たとえば、EU主要国の直接投資額の推移を見ると、ドイツ、フランスは対内投資が対外投資を大きく下回っているのに対し、イギリスは対内投資がヨーロッパ最大で、対外投資と同じくらいになっている。つまり、今のイギリスにはカネと企業が世界中から集まってきているのだ。
その理由は、イギリスがEUの中でも英語圏でマネージメントがしやすく、規制緩和が進んでいて、国民が勤勉だからである。
たとえば日本企業の場合、イギリスがEUの前身であるECに加盟する以前、ヨーロッパ戦略は「国別の投資」が行われていた。そのうち南欧への投資はほぼ全敗で、フランスやドイツでも苦戦したが、イギリスでは苦労しながらもおおむね成功した。
代表的な例は、ウェールズに進出したパナソニックやソニー、イングランドに進出した日産自動車などである。だから、その後1380社もの日本企業が、ヨーロッパに拠点を作る際はとにもかくにもイギリスを選んだのである。
しかし、イギリスがEUから離脱するとなれば、企業は再び国別投資を考えなければならなくなる。その時は昔のようなイギリスかドイツかフランスかという選択ではなく「イギリスかEUか」になり、これは5億人市場のEUを選ぶのが当たり前だ。

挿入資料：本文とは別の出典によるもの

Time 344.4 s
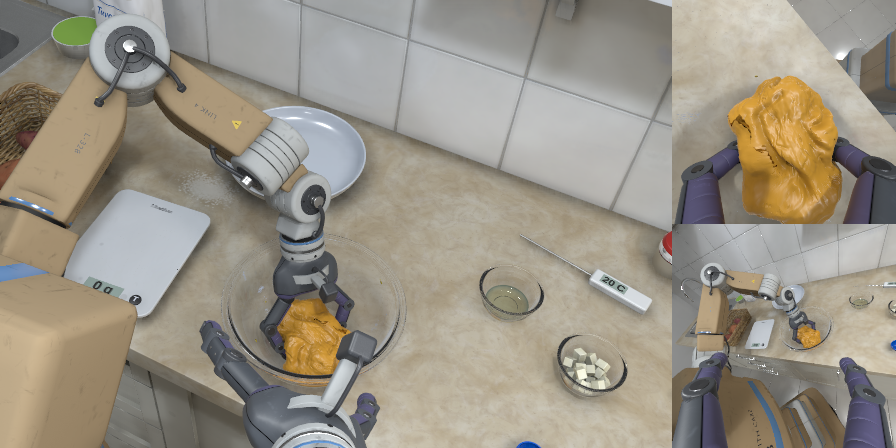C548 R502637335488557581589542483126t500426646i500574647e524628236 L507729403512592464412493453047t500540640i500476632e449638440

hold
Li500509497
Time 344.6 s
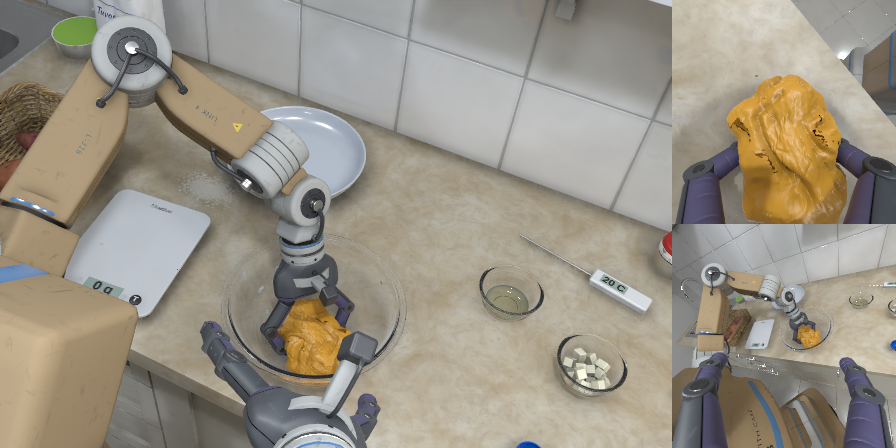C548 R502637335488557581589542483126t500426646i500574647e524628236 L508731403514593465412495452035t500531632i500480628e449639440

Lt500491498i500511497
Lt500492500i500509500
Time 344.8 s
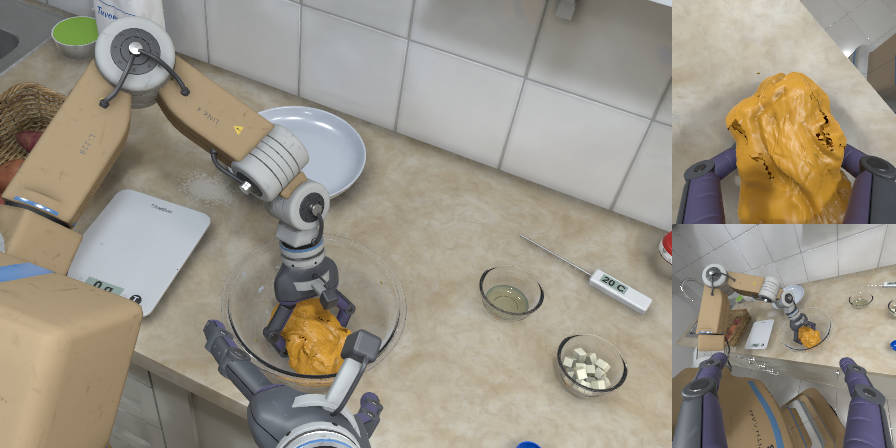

本当に離脱するとなれば、まずスコットランドがイギリスからの独立・EU加盟に向けて動き出すだろう。そうなればウェールズも追随するだろうし、当然、北アイルランドはイギリスから離れてアイルランドと一緒になることを模索するだろう。つまりUK(United Kingdom)は、EUから離脱した瞬間に崩壊が始まり、イングランドだけになってしまう可能性が高いのである。
イングランドだけのイギリスになっても人口は1000万人くらい減るだけだが、諸外国が投資してきたのはイギリスに発展性があるからではなく、EUに発展性があるからだ。EUから離脱したら、イギリスが分裂しようがしまいが、投資が一気に萎んでしまうのは火を見るよりも明らかなのである。
以上のように考えてくると、メイ新首相が賢明ならば、EU離脱について改めて議会に諮ると思う。
なぜなら、国民投票には法的根拠がなく、最終的に決定権を持っているのは議会であり、議員の7割は残留派だからである。
具体的な方法としては、たとえば離脱オプションをいくつか議会に提案し、その中に「残留」の選択肢を入れておく。離脱後のUK崩壊のシミュレーションも、かなり現実的なシナリオを見せることができるだろう。
そうやってイギリスにとって本当に正しい選択は何かという議論を始めれば、議会はもともと残留派が多数だし、「離脱」を選んだ国民の中にも後悔している人が多いから、おそらく結論は「残留」になると私は思うのである。
ただし、もしメイ新首相が賢明でなければ、本当にEUから離脱することになるかもしれない。